According to section 4.1 of the paper:

we set λ_cls = 2.0 for predictions matched with a ground truth and 0.1 for the “no object,” i.e., predictions that have not been matched with any ground truth.

The current implementation, however, firstly calculated the cross-entropy loss with weight=1 for foreground and weight=0.1 (eos_coef) for background:

https://github.com/facebookresearch/Mask2Former/blob/9b0651c6c1d5b3af2e6da0589b719c514ec0d69a/mask2former/modeling/criterion.py#L111-L115

https://github.com/facebookresearch/Mask2Former/blob/9b0651c6c1d5b3af2e6da0589b719c514ec0d69a/mask2former/modeling/criterion.py#L136-L138

And finally multiplied by 2 (which is from cfg.MODEL.MASK_FORMER.CLASS_WEIGHT)
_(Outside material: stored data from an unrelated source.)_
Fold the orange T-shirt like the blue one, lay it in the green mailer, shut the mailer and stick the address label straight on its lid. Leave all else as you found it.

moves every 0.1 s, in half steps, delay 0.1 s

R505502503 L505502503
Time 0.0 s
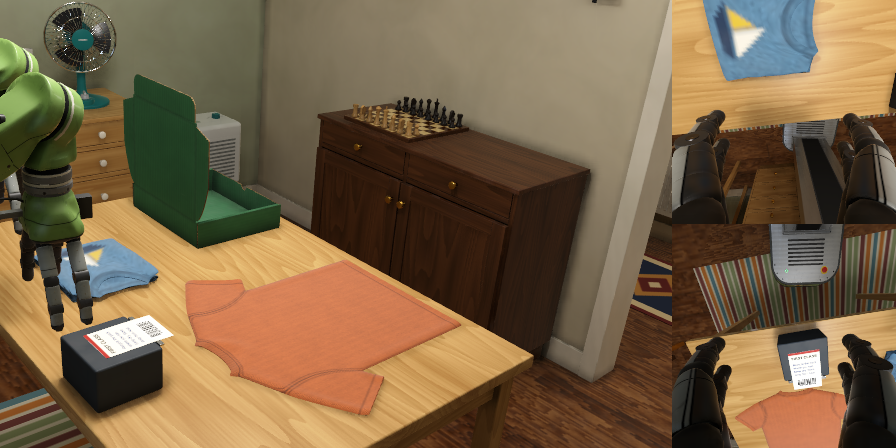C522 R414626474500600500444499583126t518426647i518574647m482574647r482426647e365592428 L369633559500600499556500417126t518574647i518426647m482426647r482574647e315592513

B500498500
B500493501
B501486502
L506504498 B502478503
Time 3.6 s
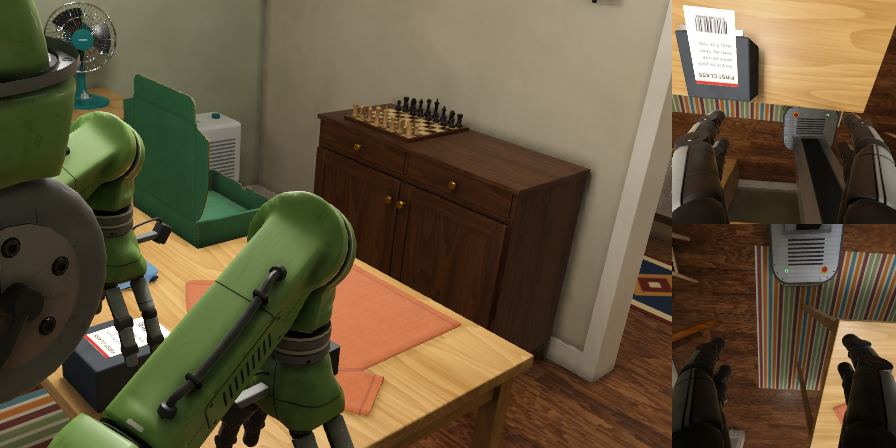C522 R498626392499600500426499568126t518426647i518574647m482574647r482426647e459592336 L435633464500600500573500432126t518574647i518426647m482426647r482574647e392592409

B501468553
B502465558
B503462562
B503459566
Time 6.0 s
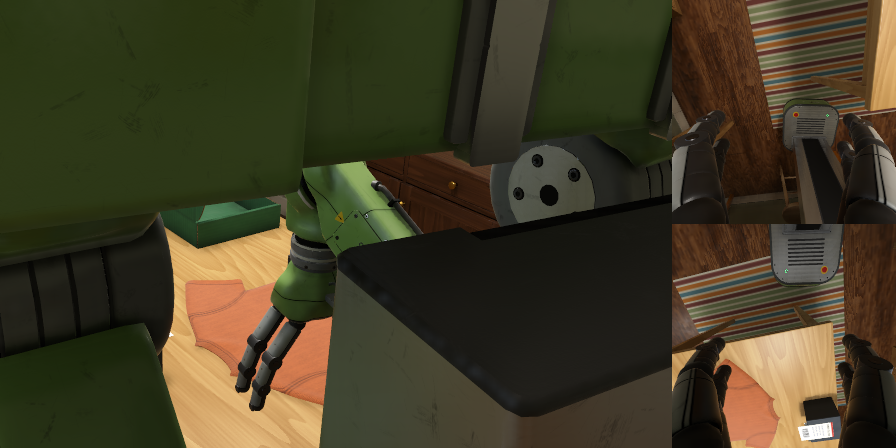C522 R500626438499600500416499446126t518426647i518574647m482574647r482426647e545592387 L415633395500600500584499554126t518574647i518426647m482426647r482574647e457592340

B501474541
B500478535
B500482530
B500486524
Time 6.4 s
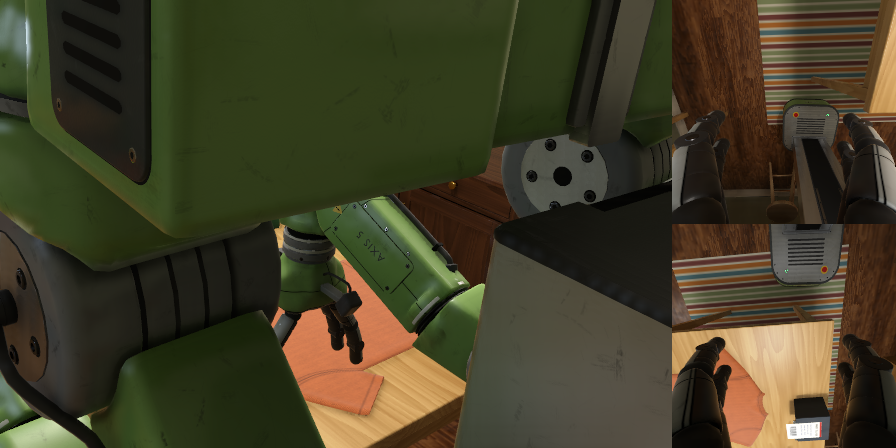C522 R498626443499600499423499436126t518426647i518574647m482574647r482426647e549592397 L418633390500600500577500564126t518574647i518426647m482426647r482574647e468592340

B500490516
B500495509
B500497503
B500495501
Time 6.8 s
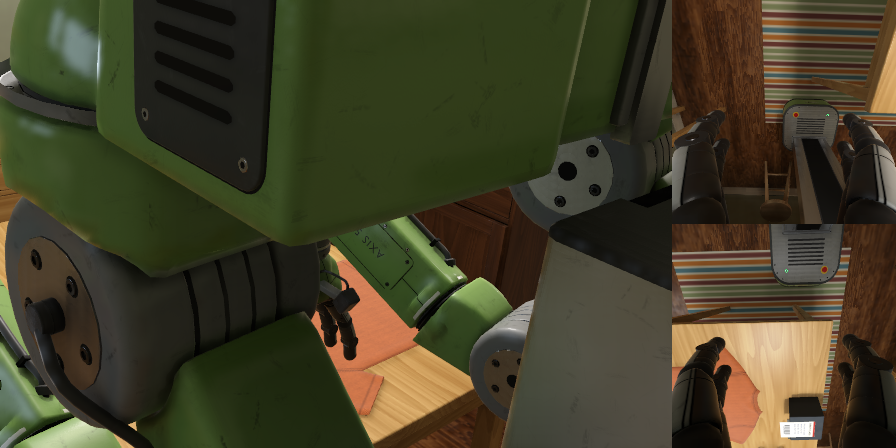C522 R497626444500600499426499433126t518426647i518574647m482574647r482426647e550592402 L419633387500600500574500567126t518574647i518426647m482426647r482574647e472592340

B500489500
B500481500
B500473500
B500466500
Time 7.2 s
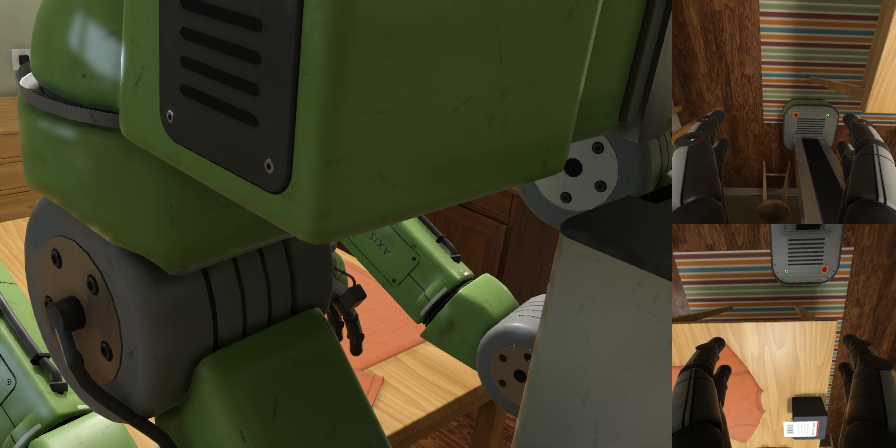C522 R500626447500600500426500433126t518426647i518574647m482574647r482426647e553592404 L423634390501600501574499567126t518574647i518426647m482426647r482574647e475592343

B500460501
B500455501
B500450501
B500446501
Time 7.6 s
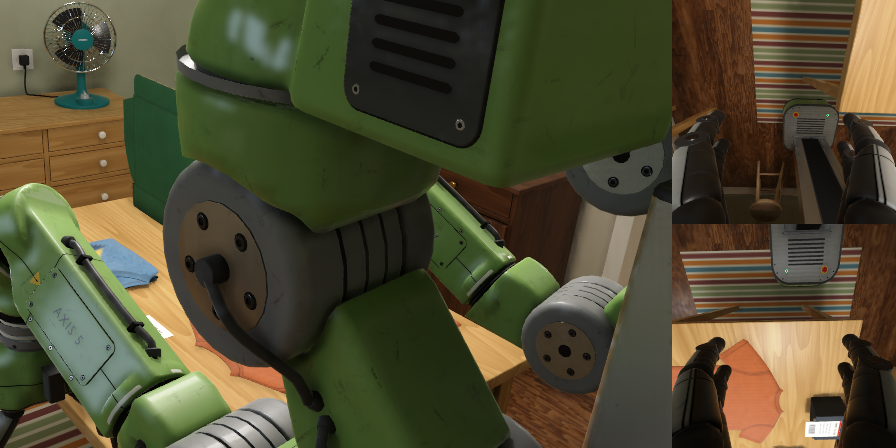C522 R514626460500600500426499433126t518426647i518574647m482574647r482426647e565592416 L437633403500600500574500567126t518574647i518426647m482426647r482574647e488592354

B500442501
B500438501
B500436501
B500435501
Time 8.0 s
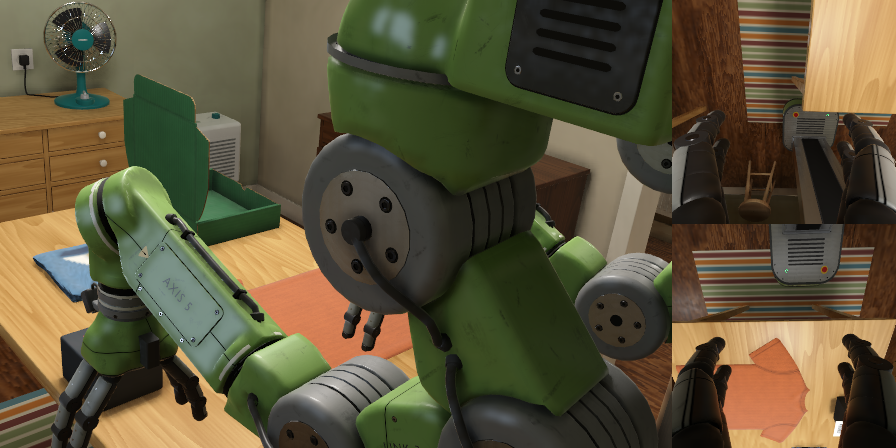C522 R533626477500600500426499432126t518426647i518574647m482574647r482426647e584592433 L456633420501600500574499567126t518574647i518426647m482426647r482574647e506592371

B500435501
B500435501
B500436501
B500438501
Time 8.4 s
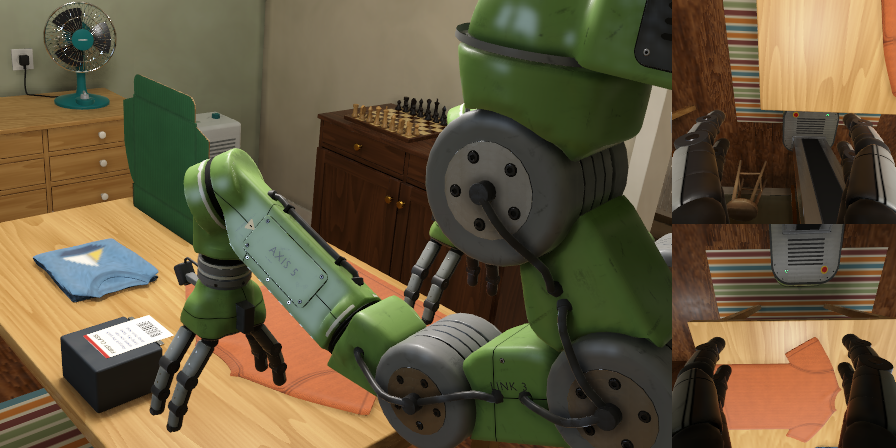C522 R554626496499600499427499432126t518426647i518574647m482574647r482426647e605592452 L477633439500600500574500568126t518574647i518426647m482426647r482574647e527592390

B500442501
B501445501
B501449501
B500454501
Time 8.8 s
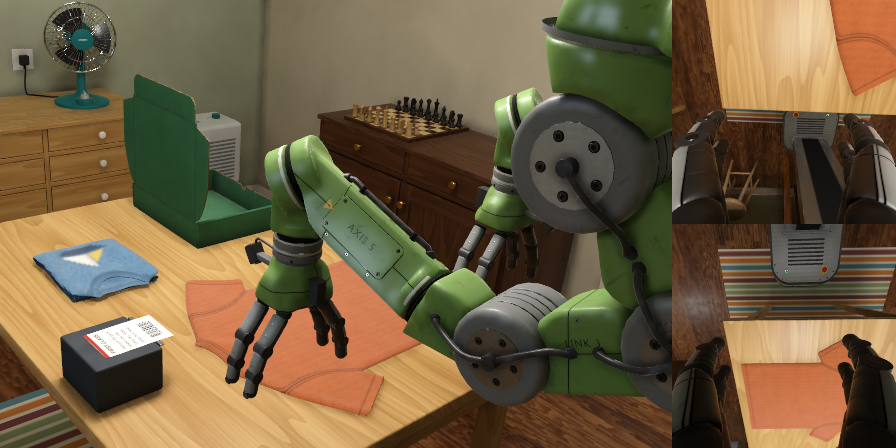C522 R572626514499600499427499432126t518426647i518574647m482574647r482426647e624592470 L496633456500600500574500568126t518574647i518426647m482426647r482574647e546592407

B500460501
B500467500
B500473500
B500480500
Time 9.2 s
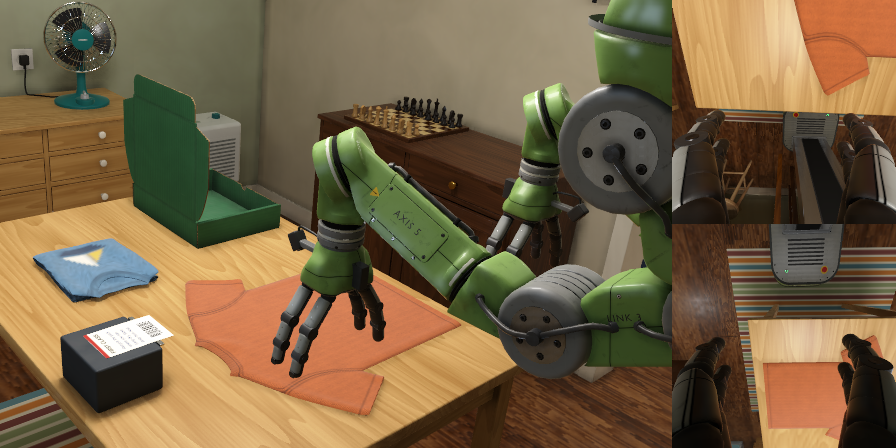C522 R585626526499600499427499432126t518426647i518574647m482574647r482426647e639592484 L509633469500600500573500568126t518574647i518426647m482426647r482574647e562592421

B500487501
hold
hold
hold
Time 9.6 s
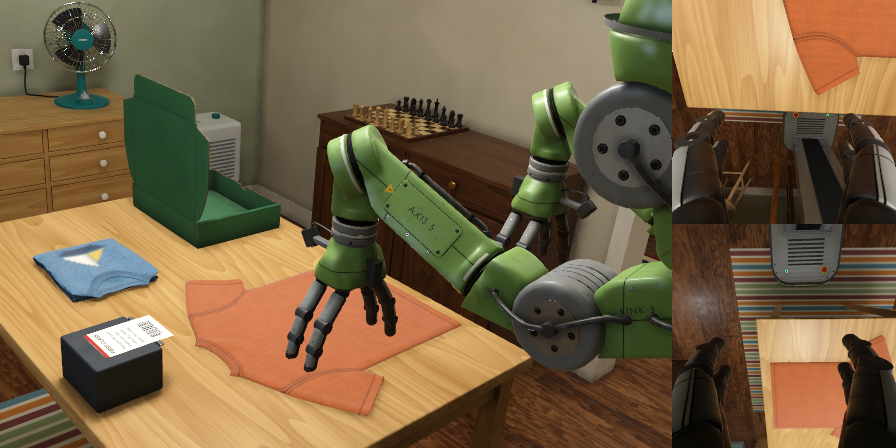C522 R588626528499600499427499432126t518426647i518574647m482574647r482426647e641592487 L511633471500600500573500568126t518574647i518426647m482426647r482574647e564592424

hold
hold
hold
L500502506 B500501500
https://github.com/facebookresearch/Mask2Former/blob/9b0651c6c1d5b3af2e6da0589b719c514ec0d69a/mask2former/maskformer_model.py#L211-L213

bowenc0221 commented 1 year ago

You are right, the description in the paper is a bit ambiguous here. λ_cls = 2.0 is meant to be the loss weight applied to the classification softmax loss and 0.1 for the “no object,” is meant to be the per-class weight inside the softmax loss (before multiplying with λ_cls).